Меня поразили ошарашенные, совершенно круглые и очень белые глаза Толика. Тут же почувствовал, что и сам крайне возбужден. Захаров оторопело замер в неестественно скрюченной позе, широко разинув рот. Рядом Лапоть, упругий, изготовившийся к прыжку боец с оловянными, вылезающими из орбит зенками. Этот не обманывал себя никогда, по-крестьянски прост и искренен. Этого только позови, не поколеблется. Царь внешне спокоен, но, несомненно, тоже возбужден; отложил книгу, неотрывно всматривается в происходящее.
Потрясенная группа безмолвно лупила удивленные глаза на Николу и залетную стайку парней, никто не упустил ни малейшей детали экзекуции.
Хлыщ согнулся вопросительным знаком, прикурил от уголька и неожиданно разразился песней:
Ой какой я был дурак,
Одел ворованный пиджак
И шкары, и шкары!
А теперь передо мной
Решетка, двери, часовой
И нары, и нары!
И вот на нарах я сижу,
Такую песенку твержу:
Свобода! Свобода!
Счастье свалилось нежданной оттепелью среди суровой зимы. Это был мой день! Впервые я без страха глядел на Николу, измочаленного, отхаркивающего красные сгустки. Лицо его — ком сырого мяса, волосы вздыбились в беспорядке, распухший нос пузырил кровавыми соплями. Новой психической атаки не предвиделось, хотя слезливые хрипы еще рвались из его пасти:
— Поплатишься! …Умоешься кровянкой!.. Попадешься на кривой дорожке, берегись!.. Отольются мои слезы!
Я не испытывал никакого злорадства, только удивление и стыд: как мы могли покориться такому жалкому и отвратному существу? Даже опасался, что побитый Никола снова зафордыбачит и его начнут метелить. Довольно! Учиненной расправы хватит с лихвой. Омерзительны драки, омерзительна кровь, даже если это кровь вождя.

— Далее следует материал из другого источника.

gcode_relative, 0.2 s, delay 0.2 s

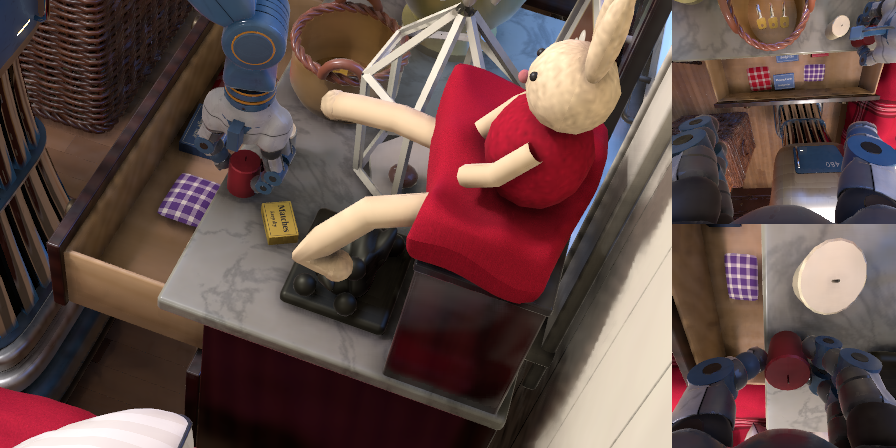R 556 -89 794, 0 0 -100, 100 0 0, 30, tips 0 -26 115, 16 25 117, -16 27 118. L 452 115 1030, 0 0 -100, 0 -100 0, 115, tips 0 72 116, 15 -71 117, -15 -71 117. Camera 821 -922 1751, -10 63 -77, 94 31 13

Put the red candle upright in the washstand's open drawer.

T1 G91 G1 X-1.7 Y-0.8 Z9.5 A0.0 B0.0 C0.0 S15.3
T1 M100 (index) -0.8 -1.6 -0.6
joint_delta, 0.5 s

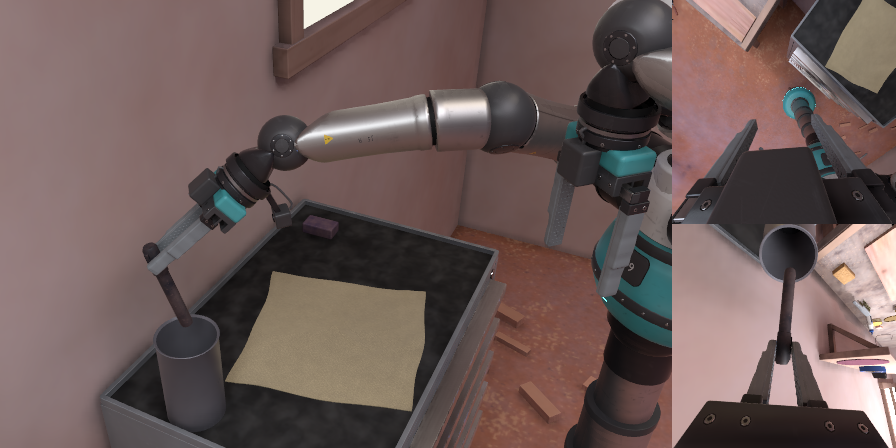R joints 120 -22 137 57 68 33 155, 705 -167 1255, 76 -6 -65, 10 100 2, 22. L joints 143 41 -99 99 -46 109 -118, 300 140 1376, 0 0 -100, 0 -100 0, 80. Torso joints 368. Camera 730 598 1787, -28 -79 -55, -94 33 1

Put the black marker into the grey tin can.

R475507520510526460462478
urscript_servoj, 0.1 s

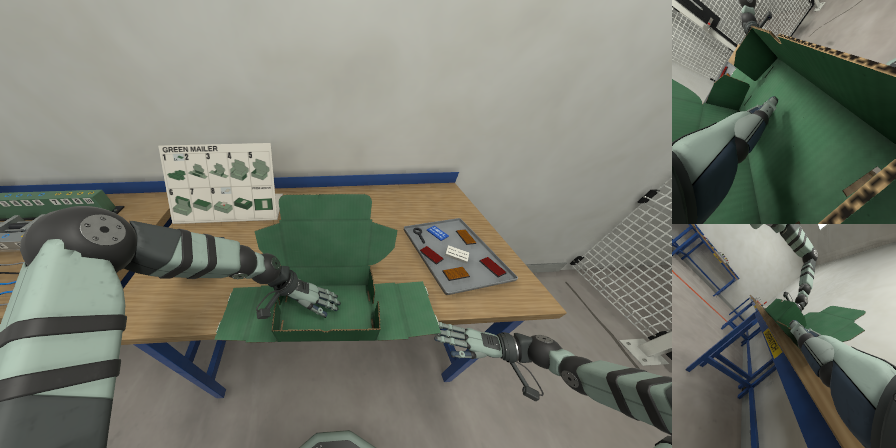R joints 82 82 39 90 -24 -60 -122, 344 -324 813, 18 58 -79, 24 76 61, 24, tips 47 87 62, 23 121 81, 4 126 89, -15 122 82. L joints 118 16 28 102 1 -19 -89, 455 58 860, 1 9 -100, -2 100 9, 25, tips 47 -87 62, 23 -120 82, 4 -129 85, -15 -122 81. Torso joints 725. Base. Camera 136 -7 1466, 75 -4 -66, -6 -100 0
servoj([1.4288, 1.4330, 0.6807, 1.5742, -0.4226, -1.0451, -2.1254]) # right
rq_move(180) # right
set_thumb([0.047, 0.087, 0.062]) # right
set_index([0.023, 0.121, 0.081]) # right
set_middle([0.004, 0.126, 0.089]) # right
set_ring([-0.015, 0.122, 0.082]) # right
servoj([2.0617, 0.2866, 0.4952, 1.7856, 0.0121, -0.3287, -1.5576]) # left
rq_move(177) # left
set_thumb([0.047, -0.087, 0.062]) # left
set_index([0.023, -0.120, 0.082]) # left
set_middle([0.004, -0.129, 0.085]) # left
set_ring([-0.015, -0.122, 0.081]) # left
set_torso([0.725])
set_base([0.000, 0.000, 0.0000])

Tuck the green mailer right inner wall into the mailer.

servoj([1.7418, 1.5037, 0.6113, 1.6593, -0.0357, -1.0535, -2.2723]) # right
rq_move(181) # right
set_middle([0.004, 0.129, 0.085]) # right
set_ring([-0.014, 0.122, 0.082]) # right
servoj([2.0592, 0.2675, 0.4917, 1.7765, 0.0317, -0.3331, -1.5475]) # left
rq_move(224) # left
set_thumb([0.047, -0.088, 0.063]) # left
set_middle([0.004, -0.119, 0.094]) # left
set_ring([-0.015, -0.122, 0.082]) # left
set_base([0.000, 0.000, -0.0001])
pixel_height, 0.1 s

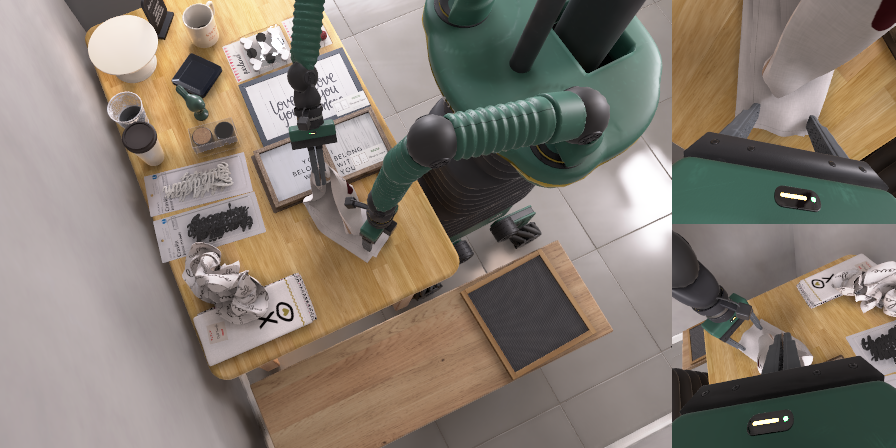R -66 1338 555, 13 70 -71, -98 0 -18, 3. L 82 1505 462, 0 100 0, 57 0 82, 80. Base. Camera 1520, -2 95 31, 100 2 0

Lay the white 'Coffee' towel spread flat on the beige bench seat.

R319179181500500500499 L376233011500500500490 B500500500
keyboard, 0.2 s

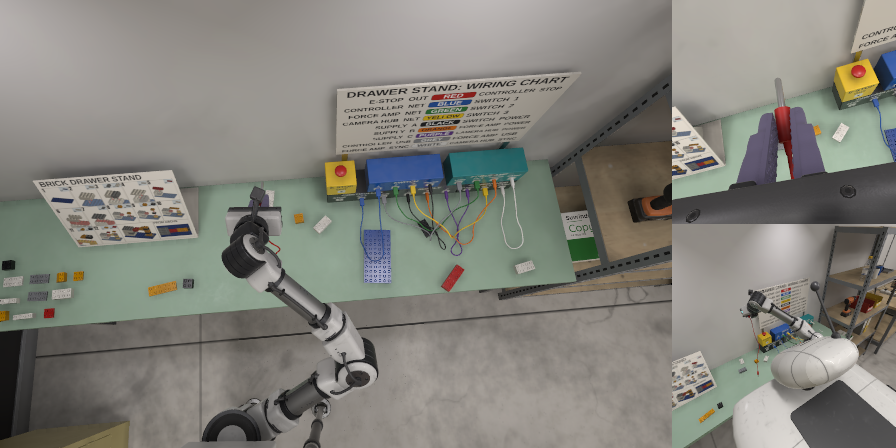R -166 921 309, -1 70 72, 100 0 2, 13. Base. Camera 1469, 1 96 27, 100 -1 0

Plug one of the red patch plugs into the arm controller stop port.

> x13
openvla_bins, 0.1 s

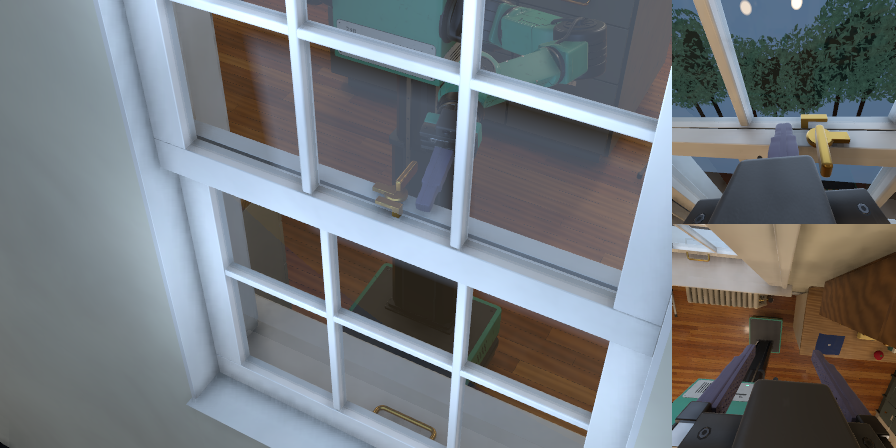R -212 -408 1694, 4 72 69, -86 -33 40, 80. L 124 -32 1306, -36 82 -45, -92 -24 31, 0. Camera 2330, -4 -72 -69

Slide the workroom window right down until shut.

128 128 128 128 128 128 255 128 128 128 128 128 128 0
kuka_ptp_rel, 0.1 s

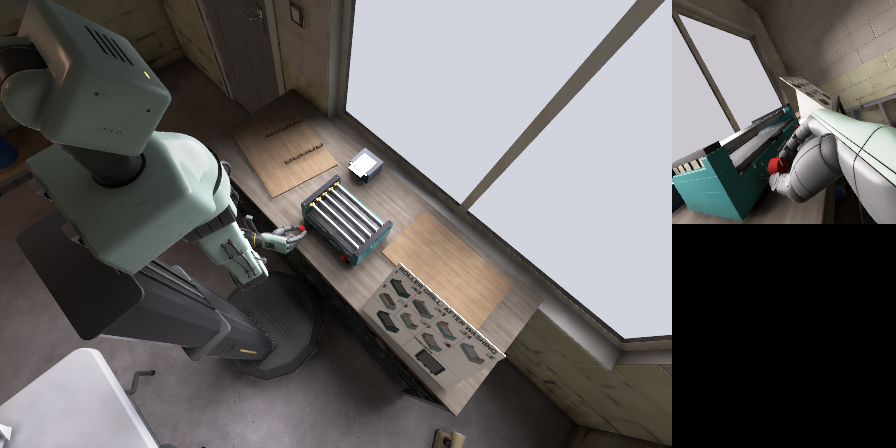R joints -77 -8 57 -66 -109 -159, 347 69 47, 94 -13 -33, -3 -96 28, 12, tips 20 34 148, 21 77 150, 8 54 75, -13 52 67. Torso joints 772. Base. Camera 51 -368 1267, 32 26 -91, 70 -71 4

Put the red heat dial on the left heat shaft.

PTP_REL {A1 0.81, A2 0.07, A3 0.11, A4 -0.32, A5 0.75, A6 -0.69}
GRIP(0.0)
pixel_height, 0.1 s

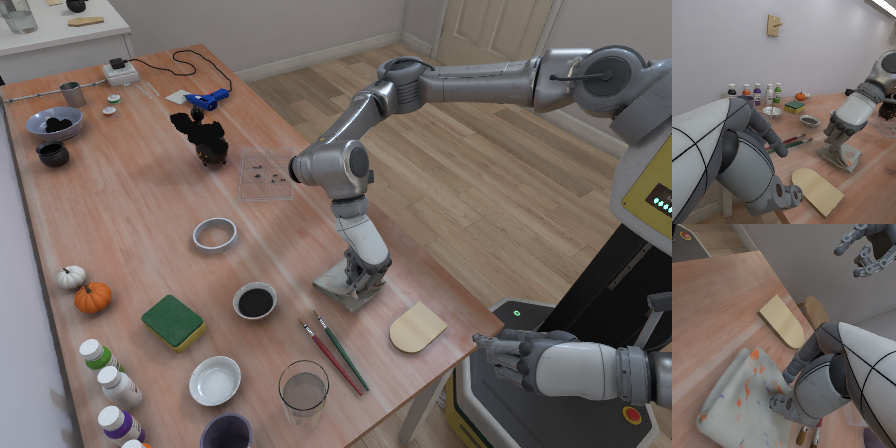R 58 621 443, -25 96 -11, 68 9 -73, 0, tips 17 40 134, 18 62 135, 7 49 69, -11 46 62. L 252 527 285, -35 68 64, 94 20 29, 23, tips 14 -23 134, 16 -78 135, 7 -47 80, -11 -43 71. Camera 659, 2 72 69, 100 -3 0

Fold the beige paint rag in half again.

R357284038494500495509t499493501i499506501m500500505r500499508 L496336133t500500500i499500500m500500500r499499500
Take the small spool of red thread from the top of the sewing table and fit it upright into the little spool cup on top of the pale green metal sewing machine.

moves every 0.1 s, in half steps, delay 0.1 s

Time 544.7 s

Наступил желанный миг освобождения, и все во мне ликовало. Не от чувства утоленной мести, а от крепнувшей уверенности в том, что пайку за обедом съем сам. Урвать больше нечего, — осмысливал я произошедшее. Суп и кашу в карман не спрячешь, из столовки не вытащишь, а потому — хуже не будет … Ну и лбина этот Черный! Ну и здоровила! Шестерки-то как шавки подзаборные перетрухали …
Укрощенный Никола сразу увял, и не казался неустрашимым и сильным. Щербатый рот его лез на сторону, волосы неряшливо косматились, израненная сопатка долго не заживала. Стали особенно заметны его рыхлость и болезненность. Невидящие пустые глаза прятались, как будто в неподвластном ему мирке и смотреть-то не на что. Мы не могли не ощущать его неугасающей враждебности: избиение воспринималось как фактическое заступничество за нас, должников, подспудно враждовавших с ним ежедневно. Возможно, бывшего вожака унижала и давила сама необходимость находиться среди нас: своего местечка в толпе, своей ступеньки в пирамиде у него не было. Мы, по возможности, сторонились низвергнутого повелителя, побаиваясь задеть ненароком и запасть в тенеты его злопамятства. Казалось, всем своим диким и властным нутром Никола упорно и тупо на что-то надеялся. Слишком долго он поцарствовал, слишком необычным было появление в ДПР взрослых парней и неясны их намерения.